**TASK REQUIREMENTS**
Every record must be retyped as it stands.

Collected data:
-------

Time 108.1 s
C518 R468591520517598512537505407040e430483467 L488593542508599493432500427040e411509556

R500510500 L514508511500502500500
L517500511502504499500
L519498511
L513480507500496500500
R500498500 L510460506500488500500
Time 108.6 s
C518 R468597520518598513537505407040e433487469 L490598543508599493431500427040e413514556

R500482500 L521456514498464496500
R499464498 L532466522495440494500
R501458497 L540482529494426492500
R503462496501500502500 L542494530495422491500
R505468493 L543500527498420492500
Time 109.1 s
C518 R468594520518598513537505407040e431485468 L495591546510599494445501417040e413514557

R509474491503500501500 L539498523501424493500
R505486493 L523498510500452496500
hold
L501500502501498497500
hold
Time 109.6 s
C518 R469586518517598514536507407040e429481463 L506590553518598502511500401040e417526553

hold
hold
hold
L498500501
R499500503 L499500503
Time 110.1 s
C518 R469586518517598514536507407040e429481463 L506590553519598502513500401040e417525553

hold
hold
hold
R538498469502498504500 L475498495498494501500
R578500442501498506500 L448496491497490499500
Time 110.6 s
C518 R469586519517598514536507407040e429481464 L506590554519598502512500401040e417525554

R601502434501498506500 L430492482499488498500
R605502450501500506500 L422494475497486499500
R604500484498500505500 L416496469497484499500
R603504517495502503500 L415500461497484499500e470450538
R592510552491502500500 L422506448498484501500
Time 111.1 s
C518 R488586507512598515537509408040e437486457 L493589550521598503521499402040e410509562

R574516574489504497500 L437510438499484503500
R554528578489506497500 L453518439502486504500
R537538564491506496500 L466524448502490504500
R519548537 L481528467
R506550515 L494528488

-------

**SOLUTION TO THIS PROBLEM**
Time 108.1 s
C518 R468591520517598512537505407040e430483467 L488593542508599493432500427040e411509556

R500510500 L514508511500502500500
L517500511502504499500
L519498511
L513480507500496500500
R500498500 L510460506500488500500
Time 108.6 s
C518 R468597520518598513537505407040e433487469 L490598543508599493431500427040e413514556

R500482500 L521456514498464496500
R499464498 L532466522495440494500
R501458497 L540482529494426492500
R503462496501500502500 L542494530495422491500
R505468493 L543500527498420492500
Time 109.1 s
C518 R468594520518598513537505407040e431485468 L495591546510599494445501417040e413514557

R509474491503500501500 L539498523501424493500
R505486493 L523498510500452496500
hold
L501500502501498497500
hold
Time 109.6 s
C518 R469586518517598514536507407040e429481463 L506590553518598502511500401040e417526553

hold
hold
hold
L498500501
R499500503 L499500503
Time 110.1 s
C518 R469586518517598514536507407040e429481463 L506590553519598502513500401040e417525553

hold
hold
hold
R538498469502498504500 L475498495498494501500
R578500442501498506500 L448496491497490499500
Time 110.6 s
C518 R469586519517598514536507407040e429481464 L506590554519598502512500401040e417525554

R601502434501498506500 L430492482499488498500
R605502450501500506500 L422494475497486499500
R604500484498500505500 L416496469497484499500
R603504517495502503500 L415500461497484499500e470450538
R592510552491502500500 L422506448498484501500
Time 111.1 s
C518 R488586507512598515537509408040e437486457 L493589550521598503521499402040e410509562

R574516574489504497500 L437510438499484503500
R554528578489506497500 L453518439502486504500
R537538564491506496500 L466524448502490504500
R519548537 L481528467
R506550515 L494528488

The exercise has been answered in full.